Famously elusive, and unwilling to to discuss his work, the only way to get to an insight into Krass Clement’s photography is through the images themselves – but even they are cloaked in mystery.
“There is a certain melancholia in my work,” he says. “I am quite attracted by it. After all I come from Scandinavia so it is a sort of second nature. And yes, a lot of my work can be characterised as being about loneliness. But I don’t want to get too philosophical about those aspects. I hope that the books I produce speak for themselves, and don’t require too many footnotes or conceptual analyses about the nature of reality, states of minds or the role of metaphors.”

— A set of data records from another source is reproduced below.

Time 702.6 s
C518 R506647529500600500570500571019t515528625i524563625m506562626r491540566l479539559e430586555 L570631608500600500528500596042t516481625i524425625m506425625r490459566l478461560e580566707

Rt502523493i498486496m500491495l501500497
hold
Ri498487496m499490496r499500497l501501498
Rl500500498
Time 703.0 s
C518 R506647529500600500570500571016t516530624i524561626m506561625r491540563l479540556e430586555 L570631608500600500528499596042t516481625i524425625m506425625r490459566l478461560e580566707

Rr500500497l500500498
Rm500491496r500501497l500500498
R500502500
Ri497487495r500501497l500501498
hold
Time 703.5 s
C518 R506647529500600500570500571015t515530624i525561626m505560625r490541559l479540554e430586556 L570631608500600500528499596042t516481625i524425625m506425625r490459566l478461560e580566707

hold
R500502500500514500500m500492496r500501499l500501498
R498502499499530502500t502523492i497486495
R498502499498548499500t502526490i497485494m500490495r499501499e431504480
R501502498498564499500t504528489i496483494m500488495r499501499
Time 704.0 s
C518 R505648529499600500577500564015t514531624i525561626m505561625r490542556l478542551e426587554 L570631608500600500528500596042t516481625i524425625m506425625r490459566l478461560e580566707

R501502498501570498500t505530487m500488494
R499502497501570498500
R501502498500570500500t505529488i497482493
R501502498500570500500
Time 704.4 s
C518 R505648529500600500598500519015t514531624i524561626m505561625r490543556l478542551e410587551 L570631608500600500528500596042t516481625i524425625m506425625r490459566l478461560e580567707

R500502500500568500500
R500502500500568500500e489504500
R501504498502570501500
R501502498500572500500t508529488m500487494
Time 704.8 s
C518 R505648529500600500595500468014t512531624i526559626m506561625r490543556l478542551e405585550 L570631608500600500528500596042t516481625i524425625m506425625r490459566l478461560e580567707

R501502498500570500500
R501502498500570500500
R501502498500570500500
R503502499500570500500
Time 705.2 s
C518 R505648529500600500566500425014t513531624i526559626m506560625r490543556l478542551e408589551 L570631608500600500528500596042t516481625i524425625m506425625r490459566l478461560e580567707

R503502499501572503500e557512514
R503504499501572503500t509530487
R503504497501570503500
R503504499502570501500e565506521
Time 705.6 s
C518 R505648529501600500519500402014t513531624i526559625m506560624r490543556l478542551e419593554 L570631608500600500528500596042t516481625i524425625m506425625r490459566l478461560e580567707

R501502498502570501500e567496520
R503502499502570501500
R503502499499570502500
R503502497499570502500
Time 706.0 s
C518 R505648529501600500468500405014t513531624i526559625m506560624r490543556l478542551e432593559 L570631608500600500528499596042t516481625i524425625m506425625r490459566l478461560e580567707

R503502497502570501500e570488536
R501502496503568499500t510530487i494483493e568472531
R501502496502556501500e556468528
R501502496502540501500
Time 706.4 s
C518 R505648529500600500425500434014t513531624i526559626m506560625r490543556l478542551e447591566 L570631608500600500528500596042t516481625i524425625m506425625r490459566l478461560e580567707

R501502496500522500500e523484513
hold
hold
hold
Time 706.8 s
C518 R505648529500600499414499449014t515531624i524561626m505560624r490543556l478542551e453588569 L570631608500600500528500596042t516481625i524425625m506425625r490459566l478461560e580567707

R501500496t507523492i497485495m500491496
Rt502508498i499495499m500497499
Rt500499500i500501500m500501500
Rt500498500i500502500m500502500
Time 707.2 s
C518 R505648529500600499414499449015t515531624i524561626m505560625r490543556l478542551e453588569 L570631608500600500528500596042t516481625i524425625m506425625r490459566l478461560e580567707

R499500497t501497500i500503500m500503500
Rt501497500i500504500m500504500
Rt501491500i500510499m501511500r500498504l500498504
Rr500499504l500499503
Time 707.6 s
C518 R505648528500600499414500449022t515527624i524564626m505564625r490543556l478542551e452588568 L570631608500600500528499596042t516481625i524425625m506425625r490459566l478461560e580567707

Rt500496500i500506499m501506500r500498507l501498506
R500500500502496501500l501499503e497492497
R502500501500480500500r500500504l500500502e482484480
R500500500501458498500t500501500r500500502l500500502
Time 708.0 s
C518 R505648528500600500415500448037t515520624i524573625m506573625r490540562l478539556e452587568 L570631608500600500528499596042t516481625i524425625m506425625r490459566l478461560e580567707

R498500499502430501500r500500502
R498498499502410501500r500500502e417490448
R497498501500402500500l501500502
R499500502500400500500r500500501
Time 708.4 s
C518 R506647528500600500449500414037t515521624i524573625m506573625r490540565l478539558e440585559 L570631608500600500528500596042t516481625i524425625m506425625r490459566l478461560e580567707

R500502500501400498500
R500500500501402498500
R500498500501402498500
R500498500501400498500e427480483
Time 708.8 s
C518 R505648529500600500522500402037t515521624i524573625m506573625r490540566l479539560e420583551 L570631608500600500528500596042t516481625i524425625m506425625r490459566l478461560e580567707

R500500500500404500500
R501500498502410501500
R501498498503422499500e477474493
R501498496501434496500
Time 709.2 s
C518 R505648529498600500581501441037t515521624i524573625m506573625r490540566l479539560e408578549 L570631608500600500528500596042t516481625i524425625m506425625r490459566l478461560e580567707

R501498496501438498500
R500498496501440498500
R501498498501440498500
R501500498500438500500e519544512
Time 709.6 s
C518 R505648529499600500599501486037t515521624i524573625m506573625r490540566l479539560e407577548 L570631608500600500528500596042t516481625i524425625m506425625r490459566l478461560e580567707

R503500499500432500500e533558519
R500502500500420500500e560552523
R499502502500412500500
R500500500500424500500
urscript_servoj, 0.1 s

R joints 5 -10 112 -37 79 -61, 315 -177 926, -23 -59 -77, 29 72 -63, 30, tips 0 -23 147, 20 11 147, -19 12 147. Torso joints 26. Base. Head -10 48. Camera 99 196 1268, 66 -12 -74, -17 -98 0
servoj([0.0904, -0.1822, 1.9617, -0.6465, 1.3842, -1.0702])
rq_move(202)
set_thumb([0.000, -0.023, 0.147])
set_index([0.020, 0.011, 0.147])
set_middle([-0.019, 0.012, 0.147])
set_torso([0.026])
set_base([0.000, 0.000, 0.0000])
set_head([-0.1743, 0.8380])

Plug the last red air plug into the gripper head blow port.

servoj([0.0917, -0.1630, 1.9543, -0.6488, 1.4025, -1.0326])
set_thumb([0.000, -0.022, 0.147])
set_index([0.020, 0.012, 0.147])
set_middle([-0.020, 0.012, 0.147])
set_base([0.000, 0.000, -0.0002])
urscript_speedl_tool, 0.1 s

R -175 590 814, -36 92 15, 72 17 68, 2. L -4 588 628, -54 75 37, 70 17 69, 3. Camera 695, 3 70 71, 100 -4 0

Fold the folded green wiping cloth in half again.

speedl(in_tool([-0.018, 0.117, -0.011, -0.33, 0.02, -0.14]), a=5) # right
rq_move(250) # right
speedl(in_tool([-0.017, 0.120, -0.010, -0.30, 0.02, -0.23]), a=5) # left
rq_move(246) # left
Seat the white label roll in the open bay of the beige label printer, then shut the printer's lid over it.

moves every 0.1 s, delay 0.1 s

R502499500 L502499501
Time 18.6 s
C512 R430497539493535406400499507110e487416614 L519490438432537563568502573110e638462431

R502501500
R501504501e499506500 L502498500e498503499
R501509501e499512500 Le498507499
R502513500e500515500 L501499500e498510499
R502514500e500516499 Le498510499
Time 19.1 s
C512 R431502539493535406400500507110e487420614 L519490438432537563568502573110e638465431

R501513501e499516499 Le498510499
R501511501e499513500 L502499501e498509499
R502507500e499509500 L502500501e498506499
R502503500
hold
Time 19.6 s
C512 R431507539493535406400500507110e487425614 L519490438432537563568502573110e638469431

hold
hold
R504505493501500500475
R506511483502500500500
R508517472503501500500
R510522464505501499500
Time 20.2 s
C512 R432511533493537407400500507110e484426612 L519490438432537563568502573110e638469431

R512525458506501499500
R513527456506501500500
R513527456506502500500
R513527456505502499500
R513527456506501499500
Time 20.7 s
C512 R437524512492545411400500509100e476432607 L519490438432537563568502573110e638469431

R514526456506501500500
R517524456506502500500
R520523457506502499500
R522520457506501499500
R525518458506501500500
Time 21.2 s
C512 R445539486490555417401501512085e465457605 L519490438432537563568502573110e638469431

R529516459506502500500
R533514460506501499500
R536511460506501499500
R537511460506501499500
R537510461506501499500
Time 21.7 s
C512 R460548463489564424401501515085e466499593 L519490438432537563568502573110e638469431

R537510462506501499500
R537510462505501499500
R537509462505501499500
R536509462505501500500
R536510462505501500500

Born in 1946 in Denmark, Clement has shot over 20 photobooks over the years, and has shown his work in spaces such as the Bibliothek Nationale, Paris, and the Museum of Modern Art, New York. He taught himself how to make photographs, and his most famous photobook, Drum, was shot over a single night in a small, rural pub in Ireland with a Leica and three rolls of film. Following a single protagonist, it’s dark in both senses of the word, and suggests a sense of loneliness and isolation.
Clement made it in 1991 while on a on a three-month residency at the Tyrone Gurhie Centre Annaghmakerrig, Co. Monaghan, Ireland; now, 25 years on, another series of images from the same residency has emerged. As the name suggests, Dublin moves away from the countryside and into the Irish capital but, shot from the careful vantage point of a pub stool and into the streets, it suggests a similar sense of solitude.

Dublin, 1991 © Krass Clement courtesy RRB PhotoBooks
Clement prefers not to elaborate on these themes though, hoping each sequence can create its own narrative, and keen to let individuals draw their own meanings. “I am not a documentary photographer nor social anthropologist,” he says. “I just do what I do and hope that the work speaks for itself. Maybe these days it is necessary to have a whole philosophy of how things are done and why, but that is of very little interest to me – a very distinct advantage of being old.”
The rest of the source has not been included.